Lemma 1. In any acute triangle $ ABC$ there is the inequality $ \boxed{\ \frac {a^3+b^3+c^3}{abc}\ \ge\ 1+\frac Rr\ }\ \ (1)$ .

Proof. Apply the Walker's inequality, i.e. $ s^2\ge 2R^2+8Rr+3r^2\ (*)$ . Indeed, $ \frac {a^3+b^3+c^3}{abc}=3+\frac {a^3+b^3+c^3-3abc}{abc}=$

$ 3+\frac {(a+b+c)\left[\left(a^2+b^2+c^2\right)-(ab+bc+ca)\right]}{abc}=$ $ 3+\frac {s^2-3r^2-12Rr}{2Rr}=$ $ \frac {s^2-3r^2-6Rr}{2Rr}\ \stackrel{(*)}{\ge}\ \frac {\left(2R^2+8Rr+3r^2\right)-3r^2-6Rr}{2Rr}=$ $ 1+\frac Rr$ .

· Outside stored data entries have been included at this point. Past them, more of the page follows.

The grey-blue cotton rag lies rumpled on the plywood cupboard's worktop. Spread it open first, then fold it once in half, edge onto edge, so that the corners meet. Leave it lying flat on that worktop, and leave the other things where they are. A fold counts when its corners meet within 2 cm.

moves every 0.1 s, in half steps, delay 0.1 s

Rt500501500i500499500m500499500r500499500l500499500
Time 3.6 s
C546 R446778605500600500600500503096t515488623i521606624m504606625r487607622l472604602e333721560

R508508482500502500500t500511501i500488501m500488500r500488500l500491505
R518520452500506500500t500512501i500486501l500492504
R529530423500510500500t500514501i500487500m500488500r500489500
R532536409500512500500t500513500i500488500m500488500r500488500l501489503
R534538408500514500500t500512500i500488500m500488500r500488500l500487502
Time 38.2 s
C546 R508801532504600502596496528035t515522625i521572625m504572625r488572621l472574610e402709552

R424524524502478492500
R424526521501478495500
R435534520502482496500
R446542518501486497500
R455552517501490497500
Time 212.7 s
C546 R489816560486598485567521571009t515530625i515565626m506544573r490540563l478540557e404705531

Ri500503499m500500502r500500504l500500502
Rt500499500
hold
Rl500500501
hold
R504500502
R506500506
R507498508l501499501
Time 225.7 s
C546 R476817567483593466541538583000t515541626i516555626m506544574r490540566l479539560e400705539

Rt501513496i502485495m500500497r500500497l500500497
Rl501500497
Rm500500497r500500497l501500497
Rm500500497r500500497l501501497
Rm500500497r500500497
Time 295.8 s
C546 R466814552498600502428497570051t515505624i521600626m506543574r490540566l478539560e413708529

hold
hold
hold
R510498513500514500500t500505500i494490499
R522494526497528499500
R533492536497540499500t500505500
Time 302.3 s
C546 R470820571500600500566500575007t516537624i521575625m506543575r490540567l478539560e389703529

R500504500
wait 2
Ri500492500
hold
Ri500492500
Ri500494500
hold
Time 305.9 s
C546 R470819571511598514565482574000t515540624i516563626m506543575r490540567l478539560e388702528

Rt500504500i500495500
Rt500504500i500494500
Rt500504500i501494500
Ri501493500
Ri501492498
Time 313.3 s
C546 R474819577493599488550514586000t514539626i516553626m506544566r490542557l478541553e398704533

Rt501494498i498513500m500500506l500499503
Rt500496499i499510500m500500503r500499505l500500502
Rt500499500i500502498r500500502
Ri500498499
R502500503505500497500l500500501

Lemma 2. In any acute triangle $ ABC$ there is the inequality $ \boxed {\ \sin\frac A2+\sin\frac B2+\sin\frac C2\ \ge\ \frac 54+\frac {r}{2R}\ }\ \ (2)$ .

Proof. Apply the Popoviciu's inequality to the concave function $ \mathrm{COS}$ on the interval $0<x<\frac {\pi}2\ :\ \cos A+\cos B+\cos C+$ $ 3\cos\frac{A+B+C}{3}\ \le$

$2\cdot\left(\cos\frac{A+B}{2}+\cos\frac{B+C}{2}+\cos\frac{C+A}{2}\right)\ \Longleftrightarrow$ $ 1+\frac rR+$ $ \frac 32\ \le\ 2\cdot\left(\sin\frac A2+\sin\frac B2+\sin\frac C2\right)\ \Longleftrightarrow\ \sin\frac A2\ +\ \sin\frac B2\ +\ \sin\frac C2\ \ge\ \frac 54\ +\ \frac r{2R}$ .

PP1. Prove that in any acute triangle $ ABC$ there is the inequality $ \boxed {\ \sum\sqrt {\frac {b+c-a}{a}}\ \ge\ \sqrt {5+\frac Rr+\frac {4r}{R}}\ \ge 3\ }$ .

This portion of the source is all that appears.